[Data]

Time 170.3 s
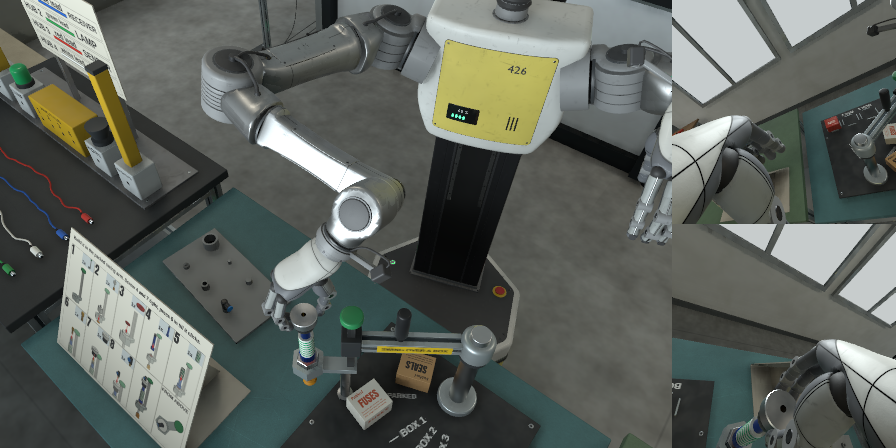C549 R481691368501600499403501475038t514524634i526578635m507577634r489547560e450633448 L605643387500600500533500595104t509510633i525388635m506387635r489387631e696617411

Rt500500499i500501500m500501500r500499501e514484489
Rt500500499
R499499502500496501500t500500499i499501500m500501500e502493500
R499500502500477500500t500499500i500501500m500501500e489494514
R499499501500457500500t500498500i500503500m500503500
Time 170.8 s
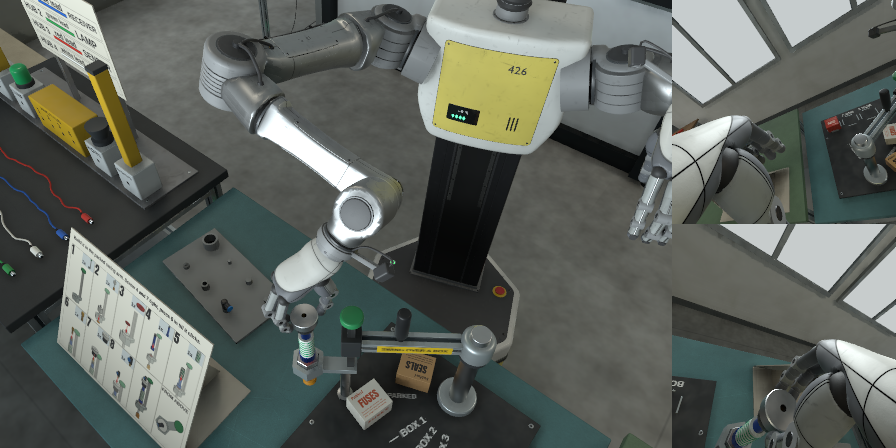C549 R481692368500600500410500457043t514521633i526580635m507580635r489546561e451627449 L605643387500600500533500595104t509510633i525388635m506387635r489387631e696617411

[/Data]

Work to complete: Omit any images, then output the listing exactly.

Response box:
Time 170.3 s
C549 R481691368501600499403501475038t514524634i526578635m507577634r489547560e450633448 L605643387500600500533500595104t509510633i525388635m506387635r489387631e696617411

Rt500500499i500501500m500501500r500499501e514484489
Rt500500499
R499499502500496501500t500500499i499501500m500501500e502493500
R499500502500477500500t500499500i500501500m500501500e489494514
R499499501500457500500t500498500i500503500m500503500
Time 170.8 s
C549 R481692368500600500410500457043t514521633i526580635m507580635r489546561e451627449 L605643387500600500533500595104t509510633i525388635m506387635r489387631e696617411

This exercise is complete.